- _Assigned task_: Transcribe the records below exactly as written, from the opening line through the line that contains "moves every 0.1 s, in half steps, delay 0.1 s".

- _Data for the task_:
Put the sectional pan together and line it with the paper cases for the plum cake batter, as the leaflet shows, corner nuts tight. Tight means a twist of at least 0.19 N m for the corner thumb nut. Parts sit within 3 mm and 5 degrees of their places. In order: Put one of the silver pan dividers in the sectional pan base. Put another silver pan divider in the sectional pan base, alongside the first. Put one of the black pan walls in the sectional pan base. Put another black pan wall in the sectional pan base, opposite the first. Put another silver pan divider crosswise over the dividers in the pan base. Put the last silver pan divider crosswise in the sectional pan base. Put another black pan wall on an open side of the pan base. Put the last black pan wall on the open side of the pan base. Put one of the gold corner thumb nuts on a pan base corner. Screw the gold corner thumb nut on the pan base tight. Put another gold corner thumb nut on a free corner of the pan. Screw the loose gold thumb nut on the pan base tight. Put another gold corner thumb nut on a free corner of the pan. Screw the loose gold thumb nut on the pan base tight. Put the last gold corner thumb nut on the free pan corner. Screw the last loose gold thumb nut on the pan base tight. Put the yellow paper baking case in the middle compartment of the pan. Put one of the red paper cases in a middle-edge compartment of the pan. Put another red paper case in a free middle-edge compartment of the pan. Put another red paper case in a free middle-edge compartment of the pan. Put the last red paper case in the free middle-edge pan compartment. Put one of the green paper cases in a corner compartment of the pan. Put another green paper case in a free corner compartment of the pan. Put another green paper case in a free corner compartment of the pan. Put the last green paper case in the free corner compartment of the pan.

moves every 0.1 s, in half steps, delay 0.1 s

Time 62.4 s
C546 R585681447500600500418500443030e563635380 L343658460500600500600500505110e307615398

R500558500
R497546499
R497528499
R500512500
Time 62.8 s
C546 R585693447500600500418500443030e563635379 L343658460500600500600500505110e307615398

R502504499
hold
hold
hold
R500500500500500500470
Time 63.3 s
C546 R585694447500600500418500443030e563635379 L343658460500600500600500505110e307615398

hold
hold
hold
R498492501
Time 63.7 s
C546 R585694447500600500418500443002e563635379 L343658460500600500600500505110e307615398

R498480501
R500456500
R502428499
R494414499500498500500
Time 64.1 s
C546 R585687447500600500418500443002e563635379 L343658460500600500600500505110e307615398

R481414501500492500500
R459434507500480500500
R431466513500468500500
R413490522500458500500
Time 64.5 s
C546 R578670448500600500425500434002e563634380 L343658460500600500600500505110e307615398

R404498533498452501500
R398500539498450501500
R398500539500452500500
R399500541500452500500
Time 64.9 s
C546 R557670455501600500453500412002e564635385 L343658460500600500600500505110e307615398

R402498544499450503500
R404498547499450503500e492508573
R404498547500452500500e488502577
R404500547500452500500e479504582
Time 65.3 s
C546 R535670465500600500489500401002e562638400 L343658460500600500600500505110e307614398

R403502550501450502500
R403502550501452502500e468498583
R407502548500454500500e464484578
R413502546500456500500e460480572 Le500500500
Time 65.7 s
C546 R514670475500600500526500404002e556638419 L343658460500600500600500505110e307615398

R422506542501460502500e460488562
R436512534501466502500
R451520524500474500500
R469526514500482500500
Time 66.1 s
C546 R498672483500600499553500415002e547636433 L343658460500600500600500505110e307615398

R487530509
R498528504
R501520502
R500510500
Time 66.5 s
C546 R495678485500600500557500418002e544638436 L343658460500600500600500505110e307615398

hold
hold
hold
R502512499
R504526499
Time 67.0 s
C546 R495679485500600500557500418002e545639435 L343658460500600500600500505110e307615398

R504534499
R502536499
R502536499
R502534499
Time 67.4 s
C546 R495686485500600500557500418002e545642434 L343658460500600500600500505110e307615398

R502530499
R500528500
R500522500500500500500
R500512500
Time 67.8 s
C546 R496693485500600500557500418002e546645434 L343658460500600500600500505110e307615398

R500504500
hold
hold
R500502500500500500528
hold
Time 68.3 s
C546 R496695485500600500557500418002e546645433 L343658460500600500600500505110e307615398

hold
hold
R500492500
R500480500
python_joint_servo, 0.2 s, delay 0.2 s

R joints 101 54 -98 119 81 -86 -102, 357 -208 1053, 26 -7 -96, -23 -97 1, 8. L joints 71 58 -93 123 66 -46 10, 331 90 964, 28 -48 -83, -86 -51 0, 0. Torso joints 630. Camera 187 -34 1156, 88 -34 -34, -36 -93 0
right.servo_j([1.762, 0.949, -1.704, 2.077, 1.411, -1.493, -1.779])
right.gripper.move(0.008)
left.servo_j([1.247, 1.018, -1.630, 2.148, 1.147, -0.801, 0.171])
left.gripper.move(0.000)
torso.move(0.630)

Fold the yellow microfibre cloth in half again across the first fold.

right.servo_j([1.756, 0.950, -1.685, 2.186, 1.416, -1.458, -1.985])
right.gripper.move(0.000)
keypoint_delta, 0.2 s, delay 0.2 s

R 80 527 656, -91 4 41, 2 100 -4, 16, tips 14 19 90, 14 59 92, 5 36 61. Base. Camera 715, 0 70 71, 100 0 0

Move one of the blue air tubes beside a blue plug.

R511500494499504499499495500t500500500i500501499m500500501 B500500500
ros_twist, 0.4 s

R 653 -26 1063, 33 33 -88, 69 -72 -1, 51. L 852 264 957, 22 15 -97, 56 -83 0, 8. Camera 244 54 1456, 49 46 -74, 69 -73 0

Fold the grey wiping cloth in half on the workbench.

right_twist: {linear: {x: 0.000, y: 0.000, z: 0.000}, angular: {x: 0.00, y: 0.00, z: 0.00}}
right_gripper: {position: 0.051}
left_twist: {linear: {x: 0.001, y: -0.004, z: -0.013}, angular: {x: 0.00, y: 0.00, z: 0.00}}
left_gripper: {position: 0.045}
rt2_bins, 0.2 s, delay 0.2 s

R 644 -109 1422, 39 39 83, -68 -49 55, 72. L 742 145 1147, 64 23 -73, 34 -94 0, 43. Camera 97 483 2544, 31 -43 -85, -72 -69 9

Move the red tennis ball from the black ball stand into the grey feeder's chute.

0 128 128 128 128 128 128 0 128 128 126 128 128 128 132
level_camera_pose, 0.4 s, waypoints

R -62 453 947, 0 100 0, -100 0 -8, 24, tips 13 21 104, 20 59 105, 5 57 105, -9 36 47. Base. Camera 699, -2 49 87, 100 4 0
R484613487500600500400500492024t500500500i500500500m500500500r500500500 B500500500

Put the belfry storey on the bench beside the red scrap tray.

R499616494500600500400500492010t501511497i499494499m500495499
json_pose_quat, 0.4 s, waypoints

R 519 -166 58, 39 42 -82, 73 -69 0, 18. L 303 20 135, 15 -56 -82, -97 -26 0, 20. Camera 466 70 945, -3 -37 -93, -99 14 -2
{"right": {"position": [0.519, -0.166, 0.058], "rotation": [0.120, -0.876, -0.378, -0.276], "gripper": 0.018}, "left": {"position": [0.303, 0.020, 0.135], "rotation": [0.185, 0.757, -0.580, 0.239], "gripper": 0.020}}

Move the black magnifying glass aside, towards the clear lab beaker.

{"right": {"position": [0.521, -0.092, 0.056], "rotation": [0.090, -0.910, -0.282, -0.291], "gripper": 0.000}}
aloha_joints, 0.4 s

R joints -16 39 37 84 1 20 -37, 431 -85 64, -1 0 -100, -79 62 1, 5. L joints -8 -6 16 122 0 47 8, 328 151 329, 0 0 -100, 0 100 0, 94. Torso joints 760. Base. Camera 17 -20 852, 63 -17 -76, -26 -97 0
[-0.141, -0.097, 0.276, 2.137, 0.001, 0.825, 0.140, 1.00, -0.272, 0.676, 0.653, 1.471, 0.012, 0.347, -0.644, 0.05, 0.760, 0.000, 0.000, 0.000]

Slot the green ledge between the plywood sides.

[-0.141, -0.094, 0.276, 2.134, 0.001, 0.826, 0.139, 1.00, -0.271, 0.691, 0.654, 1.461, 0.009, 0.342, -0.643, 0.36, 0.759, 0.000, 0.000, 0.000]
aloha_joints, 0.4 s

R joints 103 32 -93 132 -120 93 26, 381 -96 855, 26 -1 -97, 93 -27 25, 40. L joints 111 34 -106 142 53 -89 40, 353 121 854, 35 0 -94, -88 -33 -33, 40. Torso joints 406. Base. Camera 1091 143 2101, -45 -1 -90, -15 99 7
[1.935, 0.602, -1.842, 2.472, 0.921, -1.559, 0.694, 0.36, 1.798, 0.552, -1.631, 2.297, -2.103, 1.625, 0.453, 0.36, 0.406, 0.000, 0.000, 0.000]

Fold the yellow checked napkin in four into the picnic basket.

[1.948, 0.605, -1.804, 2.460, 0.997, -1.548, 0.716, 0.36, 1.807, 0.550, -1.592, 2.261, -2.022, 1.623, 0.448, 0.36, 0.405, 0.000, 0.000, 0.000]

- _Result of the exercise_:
Put the sectional pan together and line it with the paper cases for the plum cake batter, as the leaflet shows, corner nuts tight. Tight means a twist of at least 0.19 N m for the corner thumb nut. Parts sit within 3 mm and 5 degrees of their places. In order: Put one of the silver pan dividers in the sectional pan base. Put another silver pan divider in the sectional pan base, alongside the first. Put one of the black pan walls in the sectional pan base. Put another black pan wall in the sectional pan base, opposite the first. Put another silver pan divider crosswise over the dividers in the pan base. Put the last silver pan divider crosswise in the sectional pan base. Put another black pan wall on an open side of the pan base. Put the last black pan wall on the open side of the pan base. Put one of the gold corner thumb nuts on a pan base corner. Screw the gold corner thumb nut on the pan base tight. Put another gold corner thumb nut on a free corner of the pan. Screw the loose gold thumb nut on the pan base tight. Put another gold corner thumb nut on a free corner of the pan. Screw the loose gold thumb nut on the pan base tight. Put the last gold corner thumb nut on the free pan corner. Screw the last loose gold thumb nut on the pan base tight. Put the yellow paper baking case in the middle compartment of the pan. Put one of the red paper cases in a middle-edge compartment of the pan. Put another red paper case in a free middle-edge compartment of the pan. Put another red paper case in a free middle-edge compartment of the pan. Put the last red paper case in the free middle-edge pan compartment. Put one of the green paper cases in a corner compartment of the pan. Put another green paper case in a free corner compartment of the pan. Put another green paper case in a free corner compartment of the pan. Put the last green paper case in the free corner compartment of the pan.

moves every 0.1 s, in half steps, delay 0.1 s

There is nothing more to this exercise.